我背着双肩包,径直往前走。没有表情,也不客意绕开他们。回想几年前,我何曾有现在一半的从容。
那是毕业第一年,距离春节只有两天时间。我拖着个头比我还大的行李箱,匆匆忙忙往火车站赶。
刚到火车站门口,几个大叔就把我团团围住。一上来就抢着帮我拿行李,每个人都操着浓重的口音。我哪见过这架势,一下子懵了。
等我反应过来,行李箱已掌握在其中一个大叔手里。不知哪来的勇气,我上前一把夺过来,亡命一样逃开。
再次回到火车站门口,发现这到处布满黄牛,火车站俨然成了他们恣意游荡的海洋。而乘客就是他们嘴里的猎物,搞定一个分分钟的事。
这么多黄牛选谁呢?正无助时,一个黄牛及时出现。一口黄牙,披一件很不合体的皮衣,皮衣上粘着白色不明物,看不出是皮衣屑还是头皮屑。
“去哪的?我这有票。”黄牛得意地拍着手中的一沓票,一副势在必得的表情。这种人,要在平时,我肯定躲得远远的。可现在,我没得选。
“去武汉的多少钱?”
“要快点的还是慢点的?”
“快的多少?慢的多少?”
“慢的300,快的500,特快800。”
“太贵了吧!我来的时候才一百多。”
“一百多!哼,你不看看现在是啥个时候。买不买随你,就这几张,卖完就没了。”
“便宜点,200?”
“没花过钱啊你,去去去,找别人去。”
“算了,一人让一步,250?”
“看你是个小姑娘,一口价280。少一分不卖。”
好不容易挤上车,人已挤成肉饼。我掏出车票,准备找座位,赫然发现是张站票。MMDZ,都怪自己太心急,上了别人的套儿。
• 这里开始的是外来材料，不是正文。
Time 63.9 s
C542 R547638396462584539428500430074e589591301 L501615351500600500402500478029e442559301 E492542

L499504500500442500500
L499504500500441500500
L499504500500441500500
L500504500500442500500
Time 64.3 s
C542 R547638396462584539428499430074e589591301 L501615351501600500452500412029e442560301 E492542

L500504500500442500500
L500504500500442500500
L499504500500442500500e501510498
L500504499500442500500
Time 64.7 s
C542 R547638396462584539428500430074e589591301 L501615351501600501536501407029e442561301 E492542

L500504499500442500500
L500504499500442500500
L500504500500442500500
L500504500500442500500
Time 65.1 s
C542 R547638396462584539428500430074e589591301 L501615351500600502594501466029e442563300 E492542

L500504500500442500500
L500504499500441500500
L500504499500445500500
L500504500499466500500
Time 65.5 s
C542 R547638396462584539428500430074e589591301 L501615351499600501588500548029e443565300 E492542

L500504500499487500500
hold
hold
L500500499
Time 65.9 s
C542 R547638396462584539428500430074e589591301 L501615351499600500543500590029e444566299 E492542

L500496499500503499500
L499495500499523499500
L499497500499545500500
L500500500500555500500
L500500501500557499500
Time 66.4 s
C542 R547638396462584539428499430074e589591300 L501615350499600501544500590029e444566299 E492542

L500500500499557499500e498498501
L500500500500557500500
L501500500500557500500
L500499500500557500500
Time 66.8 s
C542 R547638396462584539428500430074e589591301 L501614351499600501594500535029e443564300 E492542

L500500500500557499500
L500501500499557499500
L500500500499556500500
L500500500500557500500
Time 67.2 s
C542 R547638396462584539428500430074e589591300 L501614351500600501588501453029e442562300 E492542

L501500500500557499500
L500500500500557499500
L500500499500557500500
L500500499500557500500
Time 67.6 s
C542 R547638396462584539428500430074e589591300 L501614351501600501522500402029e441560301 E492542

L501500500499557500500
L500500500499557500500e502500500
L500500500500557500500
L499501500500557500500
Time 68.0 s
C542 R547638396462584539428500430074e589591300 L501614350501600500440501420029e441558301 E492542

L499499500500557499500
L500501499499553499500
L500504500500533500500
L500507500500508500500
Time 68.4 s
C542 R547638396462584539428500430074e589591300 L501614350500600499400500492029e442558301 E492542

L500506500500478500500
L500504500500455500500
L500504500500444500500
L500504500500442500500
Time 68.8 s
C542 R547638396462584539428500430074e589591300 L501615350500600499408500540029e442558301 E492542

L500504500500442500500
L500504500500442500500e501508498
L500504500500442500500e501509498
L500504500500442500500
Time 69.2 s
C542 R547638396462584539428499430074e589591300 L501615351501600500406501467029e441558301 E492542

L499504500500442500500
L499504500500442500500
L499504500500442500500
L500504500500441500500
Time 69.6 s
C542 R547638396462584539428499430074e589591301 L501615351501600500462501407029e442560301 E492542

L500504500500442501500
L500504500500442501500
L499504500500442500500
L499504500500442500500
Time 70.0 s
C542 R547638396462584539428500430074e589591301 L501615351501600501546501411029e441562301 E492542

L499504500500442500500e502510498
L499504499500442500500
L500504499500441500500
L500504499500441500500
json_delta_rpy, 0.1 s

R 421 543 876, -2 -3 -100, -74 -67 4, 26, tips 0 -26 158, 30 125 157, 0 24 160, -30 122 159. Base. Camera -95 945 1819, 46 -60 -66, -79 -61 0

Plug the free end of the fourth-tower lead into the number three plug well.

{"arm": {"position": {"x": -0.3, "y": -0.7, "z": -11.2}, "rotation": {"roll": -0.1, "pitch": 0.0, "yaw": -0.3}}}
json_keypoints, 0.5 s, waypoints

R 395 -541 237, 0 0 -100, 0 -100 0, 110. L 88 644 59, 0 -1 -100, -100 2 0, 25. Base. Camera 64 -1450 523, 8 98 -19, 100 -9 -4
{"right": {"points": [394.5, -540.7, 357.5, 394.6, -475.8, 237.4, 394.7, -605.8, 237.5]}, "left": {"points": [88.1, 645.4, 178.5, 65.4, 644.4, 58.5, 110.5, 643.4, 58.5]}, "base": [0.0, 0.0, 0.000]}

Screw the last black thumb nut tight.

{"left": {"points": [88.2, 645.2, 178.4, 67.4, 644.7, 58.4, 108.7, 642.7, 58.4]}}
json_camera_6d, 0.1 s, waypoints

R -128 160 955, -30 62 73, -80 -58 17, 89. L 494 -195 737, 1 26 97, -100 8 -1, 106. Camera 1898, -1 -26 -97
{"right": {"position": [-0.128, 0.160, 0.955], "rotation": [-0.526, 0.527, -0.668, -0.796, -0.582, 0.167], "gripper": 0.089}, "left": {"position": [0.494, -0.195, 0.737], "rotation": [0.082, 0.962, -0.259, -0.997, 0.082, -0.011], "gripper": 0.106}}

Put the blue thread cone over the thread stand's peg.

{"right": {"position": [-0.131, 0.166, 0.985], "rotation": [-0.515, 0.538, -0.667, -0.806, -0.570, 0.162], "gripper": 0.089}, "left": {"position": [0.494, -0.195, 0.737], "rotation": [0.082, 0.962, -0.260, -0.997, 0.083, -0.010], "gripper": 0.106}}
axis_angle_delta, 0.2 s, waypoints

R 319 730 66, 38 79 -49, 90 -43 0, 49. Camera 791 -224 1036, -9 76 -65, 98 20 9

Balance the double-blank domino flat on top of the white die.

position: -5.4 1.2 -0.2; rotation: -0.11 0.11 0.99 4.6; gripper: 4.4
列车员查票时,我无意间瞅到邻座的车票,发现他的票价比我便宜一倍还多。我那个气啊,真恨不得冲回去对那黄牛一通乱打。
又有一次临时出差,我没来得及提前订票。去到火车站才发现只有最后一班车去目的地。此时距离开车时间只有二十来分钟,再去排队买票进站根本不可能。错过这趟车,会议泡汤,回去又得挨领导批。我的心情顿时跌到谷底。
这时,又一个黄牛出现在我面前,他打包票说可以带我进站。万般无奈之下,我只好选择相信他。
我跟在他身后飞跑,时间紧是一方面,重要的是行李箱掌握在他手里,我不得不从。
快要进站时,他塞给我一张车票。吸取上次的教训,我特意留了个心眼,果然发现情况不秒。
“大叔,你拿错了吧?这是去南昌的票,我去的是北京。”
“南昌是中转站,你拿着它先上车,上车后再补个票就行。”
“还要补票,刚你怎么没告诉我?”
“补个票就几十块钱的事,姑娘家家的不要这么计较撒!200都出了,还在乎这几十吗?”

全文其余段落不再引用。